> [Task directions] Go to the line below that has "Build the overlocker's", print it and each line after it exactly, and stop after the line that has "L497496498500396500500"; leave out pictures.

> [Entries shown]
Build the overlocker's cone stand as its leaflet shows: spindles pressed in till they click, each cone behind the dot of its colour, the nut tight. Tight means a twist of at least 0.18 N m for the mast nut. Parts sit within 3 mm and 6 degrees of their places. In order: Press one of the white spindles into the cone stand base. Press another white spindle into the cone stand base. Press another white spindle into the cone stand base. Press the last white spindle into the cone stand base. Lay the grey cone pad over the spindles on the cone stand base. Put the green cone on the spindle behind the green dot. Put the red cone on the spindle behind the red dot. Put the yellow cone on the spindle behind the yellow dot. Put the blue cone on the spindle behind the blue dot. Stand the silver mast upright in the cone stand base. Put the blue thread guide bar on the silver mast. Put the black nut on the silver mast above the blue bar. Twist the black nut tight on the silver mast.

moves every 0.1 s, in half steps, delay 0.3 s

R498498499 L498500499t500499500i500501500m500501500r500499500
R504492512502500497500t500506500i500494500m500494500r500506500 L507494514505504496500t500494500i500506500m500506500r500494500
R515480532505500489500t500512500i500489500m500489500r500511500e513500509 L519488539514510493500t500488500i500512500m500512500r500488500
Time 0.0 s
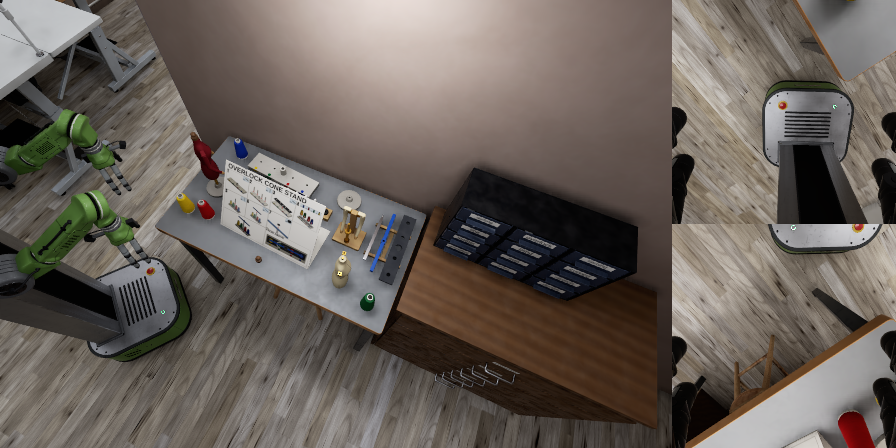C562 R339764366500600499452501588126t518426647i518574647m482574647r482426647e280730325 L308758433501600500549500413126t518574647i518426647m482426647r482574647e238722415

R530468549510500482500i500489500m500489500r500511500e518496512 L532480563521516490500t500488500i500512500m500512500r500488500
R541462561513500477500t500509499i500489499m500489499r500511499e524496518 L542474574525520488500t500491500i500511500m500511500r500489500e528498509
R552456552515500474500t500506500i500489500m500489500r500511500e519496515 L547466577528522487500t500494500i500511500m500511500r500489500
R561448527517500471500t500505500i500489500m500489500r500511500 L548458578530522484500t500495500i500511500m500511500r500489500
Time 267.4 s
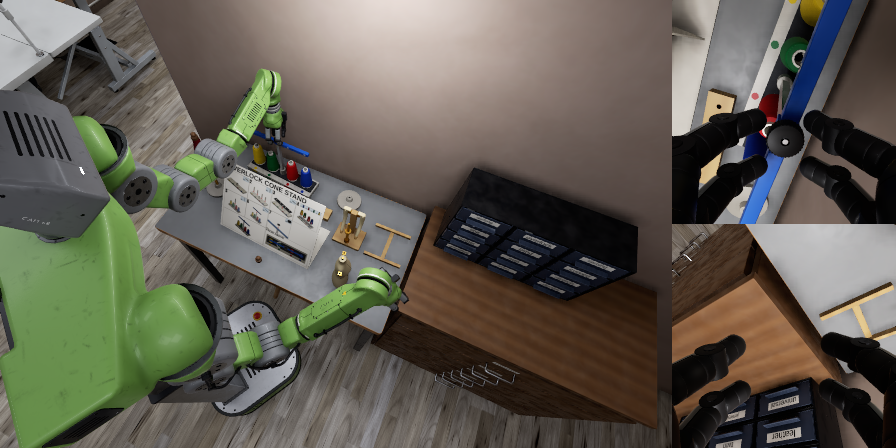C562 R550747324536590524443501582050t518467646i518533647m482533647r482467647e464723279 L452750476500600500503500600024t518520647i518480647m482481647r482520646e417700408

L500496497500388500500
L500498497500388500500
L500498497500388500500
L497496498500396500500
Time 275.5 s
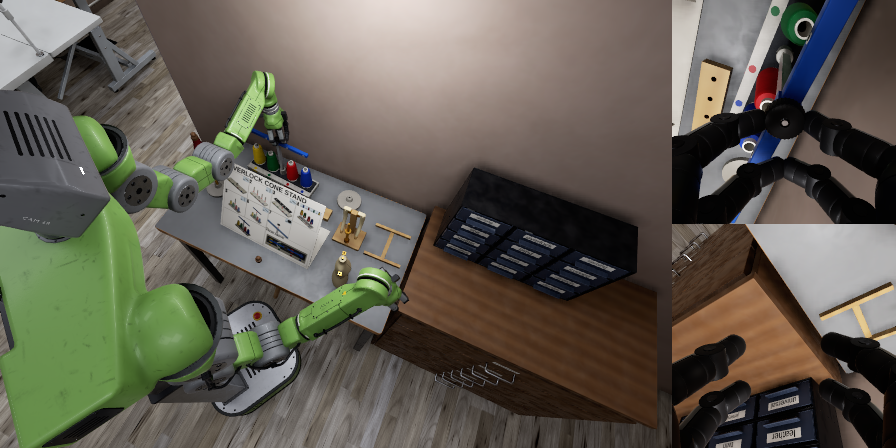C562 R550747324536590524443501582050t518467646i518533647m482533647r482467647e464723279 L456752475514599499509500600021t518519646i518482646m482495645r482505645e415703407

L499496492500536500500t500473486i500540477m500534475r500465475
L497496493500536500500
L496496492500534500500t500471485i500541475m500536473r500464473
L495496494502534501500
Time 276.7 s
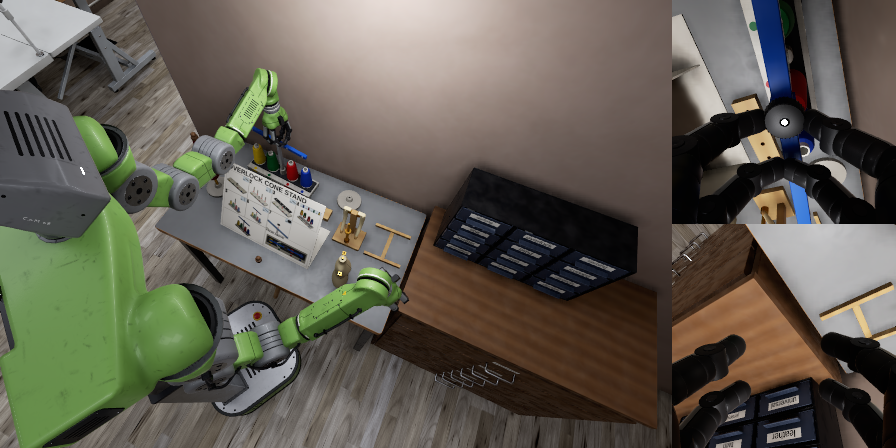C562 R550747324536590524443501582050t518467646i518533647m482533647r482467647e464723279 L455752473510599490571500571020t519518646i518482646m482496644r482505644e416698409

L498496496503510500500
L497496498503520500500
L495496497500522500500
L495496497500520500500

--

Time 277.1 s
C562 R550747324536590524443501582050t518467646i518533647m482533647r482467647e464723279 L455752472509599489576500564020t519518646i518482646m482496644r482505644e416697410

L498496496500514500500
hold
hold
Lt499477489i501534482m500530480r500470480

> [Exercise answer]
Build the overlocker's cone stand as its leaflet shows: spindles pressed in till they click, each cone behind the dot of its colour, the nut tight. Tight means a twist of at least 0.18 N m for the mast nut. Parts sit within 3 mm and 6 degrees of their places. In order: Press one of the white spindles into the cone stand base. Press another white spindle into the cone stand base. Press another white spindle into the cone stand base. Press the last white spindle into the cone stand base. Lay the grey cone pad over the spindles on the cone stand base. Put the green cone on the spindle behind the green dot. Put the red cone on the spindle behind the red dot. Put the yellow cone on the spindle behind the yellow dot. Put the blue cone on the spindle behind the blue dot. Stand the silver mast upright in the cone stand base. Put the blue thread guide bar on the silver mast. Put the black nut on the silver mast above the blue bar. Twist the black nut tight on the silver mast.

moves every 0.1 s, in half steps, delay 0.3 s

R498498499 L498500499t500499500i500501500m500501500r500499500
R504492512502500497500t500506500i500494500m500494500r500506500 L507494514505504496500t500494500i500506500m500506500r500494500
R515480532505500489500t500512500i500489500m500489500r500511500e513500509 L519488539514510493500t500488500i500512500m500512500r500488500
Time 0.0 s
C562 R339764366500600499452501588126t518426647i518574647m482574647r482426647e280730325 L308758433501600500549500413126t518574647i518426647m482426647r482574647e238722415

R530468549510500482500i500489500m500489500r500511500e518496512 L532480563521516490500t500488500i500512500m500512500r500488500
R541462561513500477500t500509499i500489499m500489499r500511499e524496518 L542474574525520488500t500491500i500511500m500511500r500489500e528498509
R552456552515500474500t500506500i500489500m500489500r500511500e519496515 L547466577528522487500t500494500i500511500m500511500r500489500
R561448527517500471500t500505500i500489500m500489500r500511500 L548458578530522484500t500495500i500511500m500511500r500489500
Time 267.4 s
C562 R550747324536590524443501582050t518467646i518533647m482533647r482467647e464723279 L452750476500600500503500600024t518520647i518480647m482481647r482520646e417700408

L500496497500388500500
L500498497500388500500
L500498497500388500500
L497496498500396500500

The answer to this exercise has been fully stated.